Un responsable rwandais admet des violations de la loi dans l’affaire «Hotel Rwanda»


NAIROBI, Kenya – Le procureur général du Rwanda a révélé par inadvertance qu'il avait intercepté des documents juridiques privilégiés et confidentiels dans l'affaire de terrorisme en cours contre Paul Rusesabagina, l'éminent dissident dont les efforts pour sauver plus de 1200 personnes pendant le génocide du pays a été dépeint dans le film nominé aux Oscars «Hotel Rwanda».

Dans un interview vidéo publié par Al Jazeera English, Johnston Busingye, qui est à la fois ministre de la Justice et procureur général, a rejeté accusations que les autorités avaient confisquées Les papiers de M. Rusesabagina ou bafoué le secret professionnel de l’avocat.

Mais dans une vidéo de préparation d'une heure et demie que son équipe de relations publiques a accidentellement envoyée au média, M. Busingye s'est contredit, affirmant que les autorités pénitentiaires avaient intercepté la correspondance entre M. Rusesabagina et ses avocats et enfants, certains qui comprenait des plans d'évacuation.

M. Busingye a également discuté avec l'équipe de la manière de répondre aux questions sur le point de savoir si le gouvernement rwandais avait payé le vol qui, en août, a conduit M. Rusesabagina à Kigali, où il a été arrêté sur des charges y compris le meurtre, le vol à main armée et l'appartenance à une organisation terroriste.

Les dernières révélations sont survenues quelques heures seulement après qu'un tribunal rwandais a statué vendredi qu'il avait compétence pour juger M. Rusesabagina – un citoyen belge et résident permanent des États-Unis. Elle est également intervenue alors que le procès fait l'objet d'une condamnation généralisée de la part d'entités, y compris des groupes de défense des droits, des membres du Congrès américain et le Parlement Européen.

Les dernières révélations, selon ses avocats, obscurcissent également les chances que M. Rusesabagina obtienne un procès équitable, étant donné que ses avocats internationaux n’ont pas été autorisés à se rendre à Kigali pour le représenter et que les responsables de la prison continuent de confisquer ses dossiers. M. Rusesabagina, un ancien hôtelier, a déclaré à ses avocats qu'il avait peur de mourir d'un accident vasculaire cérébral en prison, et les membres de sa famille ont déclaré qu'ils restaient préoccupés par la détérioration de son état de santé.

Au cours de l’entretien avec Al Jazeera, M. Busingye a nié que les communications de M. Rusesabagina avec ses avocats aient été interceptées. Mais «si cela s'est produit, il sera soulevé devant les tribunaux et les tribunaux le traiteront équitablement», a-t-il déclaré à l'intervieweur d'Al Jazeera, Marc Lamont Hill, dans l'émission «UpFront».

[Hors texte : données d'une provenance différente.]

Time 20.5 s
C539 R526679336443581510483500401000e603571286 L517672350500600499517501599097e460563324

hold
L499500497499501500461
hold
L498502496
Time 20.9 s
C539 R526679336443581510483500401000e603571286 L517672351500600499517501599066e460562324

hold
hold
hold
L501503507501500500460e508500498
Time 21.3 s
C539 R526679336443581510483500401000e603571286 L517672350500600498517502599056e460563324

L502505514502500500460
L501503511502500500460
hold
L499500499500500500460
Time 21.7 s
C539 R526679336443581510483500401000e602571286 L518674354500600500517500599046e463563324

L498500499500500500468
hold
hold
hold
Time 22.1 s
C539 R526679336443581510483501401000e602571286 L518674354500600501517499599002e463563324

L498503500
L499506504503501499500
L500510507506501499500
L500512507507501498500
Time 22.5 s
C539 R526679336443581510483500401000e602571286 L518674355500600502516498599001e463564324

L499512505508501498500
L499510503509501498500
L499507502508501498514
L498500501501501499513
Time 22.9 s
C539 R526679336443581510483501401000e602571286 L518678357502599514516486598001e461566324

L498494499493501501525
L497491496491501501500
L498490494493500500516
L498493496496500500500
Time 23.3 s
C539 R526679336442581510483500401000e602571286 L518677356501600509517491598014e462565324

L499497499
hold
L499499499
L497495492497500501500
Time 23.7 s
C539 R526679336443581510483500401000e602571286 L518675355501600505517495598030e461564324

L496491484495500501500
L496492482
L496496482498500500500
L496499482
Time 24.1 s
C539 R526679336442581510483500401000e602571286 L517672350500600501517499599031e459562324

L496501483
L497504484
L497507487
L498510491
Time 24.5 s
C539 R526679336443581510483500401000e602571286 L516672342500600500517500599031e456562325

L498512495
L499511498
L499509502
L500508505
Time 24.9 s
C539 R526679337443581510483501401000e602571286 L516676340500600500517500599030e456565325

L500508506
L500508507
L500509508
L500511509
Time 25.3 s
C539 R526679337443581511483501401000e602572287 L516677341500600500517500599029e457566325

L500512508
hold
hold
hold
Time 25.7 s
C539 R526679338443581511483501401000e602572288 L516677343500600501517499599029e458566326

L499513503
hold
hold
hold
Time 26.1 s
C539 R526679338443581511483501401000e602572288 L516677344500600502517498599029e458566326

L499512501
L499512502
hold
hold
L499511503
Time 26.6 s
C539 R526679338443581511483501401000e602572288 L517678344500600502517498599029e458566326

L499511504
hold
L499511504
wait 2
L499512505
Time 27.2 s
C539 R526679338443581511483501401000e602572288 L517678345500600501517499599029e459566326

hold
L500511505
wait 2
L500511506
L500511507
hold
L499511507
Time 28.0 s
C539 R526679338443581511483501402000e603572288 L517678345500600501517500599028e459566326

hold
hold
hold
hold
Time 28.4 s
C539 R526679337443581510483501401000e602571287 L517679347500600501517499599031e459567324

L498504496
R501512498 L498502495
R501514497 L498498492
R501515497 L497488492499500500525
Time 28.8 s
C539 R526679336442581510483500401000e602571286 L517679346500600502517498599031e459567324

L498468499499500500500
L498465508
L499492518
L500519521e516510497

Dans un autre clip diffusé par Al Jazeera, M. Busingye est vu en train de recevoir des conseils sur la façon de répondre aux questions concernant qui a payé le jet privé qui a amené M. Rusesabagina à Kigali. Dans la vidéo, le consultant en relations publiques peut être entendu avertir le ministre d'être «prudent» parce que l'intervieweur «cherchait quelque chose à publier dans un communiqué de presse à propos de l'interview – à la recherche de pépites de choses difficiles».

Lorsque M. Hill d'Al Jazeera lui a demandé qui avait payé le jet, M. Busingye a dit que le gouvernement rwandais l'avait fait.

Depuis que M. Rusesabagina a été présenté à la presse menotté à Kigali le 31 août, des questions ont tourné autour de la façon dont il s'est retrouvé là-bas.

Il a quitté son domicile à San Antonio, au Texas, et arrivé à Dubaï sur un vol Emirates au départ de Chicago le soir du 27 août. Il s'est ensuite enregistré à l'hôtel Ibis de Dubaï, selon un document de la mission des Émirats arabes unis à Genève, et cinq heures plus tard, il est monté à bord d'un jet privé qui, selon lui, se dirigeait vers le Burundi, où il prévoyait de parler aux églises à l'invitation d'un pasteur local.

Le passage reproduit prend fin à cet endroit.